Back to PyTorch Mastery Series

Deep Q-Network (DQN) in PyTorch

May 29, 2026 Wasil Zafar 35 min read

Build DQN from scratch: neural network Q-function approximator, experience replay buffer, separate target network, and the training loop. Understand why each of the three key innovations (replay, target net, neural Q) was necessary to stabilize deep RL.

Table of Contents

  1. DQN Architecture
  2. Experience Replay Buffer
  3. Q-Network Implementation
  4. Training Loop
  5. Full DQN Agent
  6. Related Articles

DQN Architecture

DQN (Mnih et al., 2013) solved the instability of using neural networks as Q-function approximators with three innovations:

  1. Experience Replay — store and randomly sample transitions to break temporal correlations
  2. Target Network — a slowly-updated copy of the Q-network for stable TD targets
  3. Neural Q-Function — approximate $Q(s, \cdot)$ with one forward pass instead of per-action lookups

Experience Replay Buffer

import torch
from collections import deque
import random


class ReplayBuffer:
    """
    Circular buffer storing (s, a, r, s', done) transitions.
    Random sampling breaks temporal correlations between updates.
    """

    def __init__(self, capacity=10_000):
        self.buffer = deque(maxlen=capacity)

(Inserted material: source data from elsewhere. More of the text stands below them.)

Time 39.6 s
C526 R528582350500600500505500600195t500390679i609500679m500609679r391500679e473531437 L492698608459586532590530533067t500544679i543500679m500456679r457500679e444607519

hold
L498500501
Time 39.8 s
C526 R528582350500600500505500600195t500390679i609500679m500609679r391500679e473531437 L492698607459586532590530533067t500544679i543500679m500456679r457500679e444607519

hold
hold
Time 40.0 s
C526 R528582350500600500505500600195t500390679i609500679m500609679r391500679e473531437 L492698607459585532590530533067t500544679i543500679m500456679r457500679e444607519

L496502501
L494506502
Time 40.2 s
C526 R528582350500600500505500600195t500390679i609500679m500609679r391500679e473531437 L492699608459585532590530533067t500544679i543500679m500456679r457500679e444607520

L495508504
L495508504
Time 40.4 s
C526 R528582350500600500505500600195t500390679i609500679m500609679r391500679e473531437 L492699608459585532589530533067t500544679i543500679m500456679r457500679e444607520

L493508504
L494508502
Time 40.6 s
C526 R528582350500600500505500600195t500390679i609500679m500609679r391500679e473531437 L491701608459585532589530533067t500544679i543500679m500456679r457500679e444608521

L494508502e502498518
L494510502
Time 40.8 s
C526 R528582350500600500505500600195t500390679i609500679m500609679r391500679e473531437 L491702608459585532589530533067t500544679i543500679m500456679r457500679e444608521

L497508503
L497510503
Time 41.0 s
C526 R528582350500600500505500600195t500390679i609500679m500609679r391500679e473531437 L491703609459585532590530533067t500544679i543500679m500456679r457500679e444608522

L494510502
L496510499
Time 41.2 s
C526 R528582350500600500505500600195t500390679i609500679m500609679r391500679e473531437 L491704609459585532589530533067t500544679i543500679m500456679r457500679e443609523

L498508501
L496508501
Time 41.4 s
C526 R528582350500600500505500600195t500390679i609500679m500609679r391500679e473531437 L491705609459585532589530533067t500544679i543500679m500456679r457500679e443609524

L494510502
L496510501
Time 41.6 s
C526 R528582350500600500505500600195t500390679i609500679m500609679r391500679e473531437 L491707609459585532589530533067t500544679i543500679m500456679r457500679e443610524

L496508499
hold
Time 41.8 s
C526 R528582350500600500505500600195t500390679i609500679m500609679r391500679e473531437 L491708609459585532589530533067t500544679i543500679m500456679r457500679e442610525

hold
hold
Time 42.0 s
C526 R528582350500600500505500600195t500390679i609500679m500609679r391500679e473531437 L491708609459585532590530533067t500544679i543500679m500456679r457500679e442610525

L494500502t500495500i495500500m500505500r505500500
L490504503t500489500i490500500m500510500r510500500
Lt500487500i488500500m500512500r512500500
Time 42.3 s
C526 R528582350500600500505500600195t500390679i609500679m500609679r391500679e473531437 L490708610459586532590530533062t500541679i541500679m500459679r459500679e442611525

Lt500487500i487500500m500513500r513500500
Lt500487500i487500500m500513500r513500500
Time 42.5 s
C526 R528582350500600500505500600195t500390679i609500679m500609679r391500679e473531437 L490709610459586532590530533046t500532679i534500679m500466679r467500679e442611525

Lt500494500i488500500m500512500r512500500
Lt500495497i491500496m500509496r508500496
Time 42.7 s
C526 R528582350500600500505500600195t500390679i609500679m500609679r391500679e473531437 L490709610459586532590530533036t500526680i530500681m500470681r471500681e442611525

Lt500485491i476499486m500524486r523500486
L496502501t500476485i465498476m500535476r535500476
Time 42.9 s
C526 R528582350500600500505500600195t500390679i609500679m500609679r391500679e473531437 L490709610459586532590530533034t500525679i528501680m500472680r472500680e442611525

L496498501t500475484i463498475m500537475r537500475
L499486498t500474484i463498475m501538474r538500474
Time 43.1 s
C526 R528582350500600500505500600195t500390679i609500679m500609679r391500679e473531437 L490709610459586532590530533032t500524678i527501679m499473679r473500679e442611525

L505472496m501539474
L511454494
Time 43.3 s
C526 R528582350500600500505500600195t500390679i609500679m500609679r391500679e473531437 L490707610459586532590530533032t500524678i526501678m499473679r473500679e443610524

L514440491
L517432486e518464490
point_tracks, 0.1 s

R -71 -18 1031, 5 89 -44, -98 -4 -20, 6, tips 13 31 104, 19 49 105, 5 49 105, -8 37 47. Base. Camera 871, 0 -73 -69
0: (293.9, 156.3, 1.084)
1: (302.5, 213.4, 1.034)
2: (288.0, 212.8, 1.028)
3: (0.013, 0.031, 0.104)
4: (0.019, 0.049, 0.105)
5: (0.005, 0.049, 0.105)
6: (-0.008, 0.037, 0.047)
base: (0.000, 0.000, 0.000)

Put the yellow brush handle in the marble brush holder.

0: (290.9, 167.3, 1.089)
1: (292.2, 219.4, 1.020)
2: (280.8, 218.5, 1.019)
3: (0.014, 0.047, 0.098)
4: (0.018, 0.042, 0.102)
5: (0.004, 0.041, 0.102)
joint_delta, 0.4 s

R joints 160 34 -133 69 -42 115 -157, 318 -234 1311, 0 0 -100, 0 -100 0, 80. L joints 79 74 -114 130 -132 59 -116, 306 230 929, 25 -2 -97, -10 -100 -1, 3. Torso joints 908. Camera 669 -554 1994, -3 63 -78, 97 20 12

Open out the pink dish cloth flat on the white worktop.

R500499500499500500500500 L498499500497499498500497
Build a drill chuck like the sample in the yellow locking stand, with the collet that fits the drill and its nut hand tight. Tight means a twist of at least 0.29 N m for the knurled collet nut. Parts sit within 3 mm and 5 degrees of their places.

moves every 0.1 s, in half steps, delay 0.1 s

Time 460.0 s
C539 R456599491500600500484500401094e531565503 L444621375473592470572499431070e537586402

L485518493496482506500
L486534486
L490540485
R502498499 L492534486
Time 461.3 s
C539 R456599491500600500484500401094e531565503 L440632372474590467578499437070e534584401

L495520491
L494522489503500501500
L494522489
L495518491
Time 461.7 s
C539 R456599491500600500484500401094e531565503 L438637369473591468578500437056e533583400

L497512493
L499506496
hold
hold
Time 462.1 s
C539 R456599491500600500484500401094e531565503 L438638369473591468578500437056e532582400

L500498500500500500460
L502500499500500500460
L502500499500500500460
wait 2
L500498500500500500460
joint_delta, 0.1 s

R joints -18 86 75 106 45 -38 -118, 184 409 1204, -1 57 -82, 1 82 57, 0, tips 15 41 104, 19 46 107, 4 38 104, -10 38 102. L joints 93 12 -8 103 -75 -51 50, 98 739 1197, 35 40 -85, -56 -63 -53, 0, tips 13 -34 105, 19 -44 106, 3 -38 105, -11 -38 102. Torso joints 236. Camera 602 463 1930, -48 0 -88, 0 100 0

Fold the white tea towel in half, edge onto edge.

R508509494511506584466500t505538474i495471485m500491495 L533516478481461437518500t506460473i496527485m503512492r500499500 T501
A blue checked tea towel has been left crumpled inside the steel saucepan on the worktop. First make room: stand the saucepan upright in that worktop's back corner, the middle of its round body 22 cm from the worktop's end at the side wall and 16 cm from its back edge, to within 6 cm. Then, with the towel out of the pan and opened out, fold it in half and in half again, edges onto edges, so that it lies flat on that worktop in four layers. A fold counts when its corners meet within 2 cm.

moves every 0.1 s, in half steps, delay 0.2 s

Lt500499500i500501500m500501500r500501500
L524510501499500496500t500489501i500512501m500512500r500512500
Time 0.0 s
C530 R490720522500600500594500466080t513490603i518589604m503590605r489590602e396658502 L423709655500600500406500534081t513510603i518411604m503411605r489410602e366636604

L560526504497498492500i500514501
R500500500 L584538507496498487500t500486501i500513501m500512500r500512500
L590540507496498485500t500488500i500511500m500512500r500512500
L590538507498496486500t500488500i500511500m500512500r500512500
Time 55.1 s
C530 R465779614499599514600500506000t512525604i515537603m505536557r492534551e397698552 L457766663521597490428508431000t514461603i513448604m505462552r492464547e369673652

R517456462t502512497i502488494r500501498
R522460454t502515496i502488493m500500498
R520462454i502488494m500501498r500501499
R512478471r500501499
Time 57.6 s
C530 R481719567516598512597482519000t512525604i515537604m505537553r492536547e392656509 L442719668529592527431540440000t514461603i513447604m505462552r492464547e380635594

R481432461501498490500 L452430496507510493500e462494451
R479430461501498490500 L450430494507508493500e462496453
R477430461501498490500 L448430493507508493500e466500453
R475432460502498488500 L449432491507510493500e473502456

    def push(self, state, action, reward, next_state, done):
        """Store transition. Oldest entries are discarded when full."""
        self.buffer.append((
            torch.as_tensor(state, dtype=torch.float32),
            int(action),
            float(reward),
            torch.as_tensor(next_state, dtype=torch.float32),
            float(done)
        ))

    def sample(self, batch_size):
        """Randomly sample a minibatch. Returns separate tensors for each field."""
        transitions = random.sample(self.buffer, batch_size)
        states, actions, rewards, next_states, dones = zip(*transitions)
        return (
            torch.stack(states),
            torch.tensor(actions, dtype=torch.long),
            torch.tensor(rewards, dtype=torch.float32),
            torch.stack(next_states),
            torch.tensor(dones, dtype=torch.float32),
        )

    def __len__(self):
        return len(self.buffer)


# Demo: fill buffer and sample
random.seed(42)
buf = ReplayBuffer(capacity=1000)

for _ in range(200):
    state = torch.randn(4).numpy()          # CartPole: 4-dim state
    action = random.randint(0, 1)            # 2 actions
    reward = random.uniform(-1, 1)
    next_state = torch.randn(4).numpy()
    done = random.random() < 0.05
    buf.push(state, action, reward, next_state, done)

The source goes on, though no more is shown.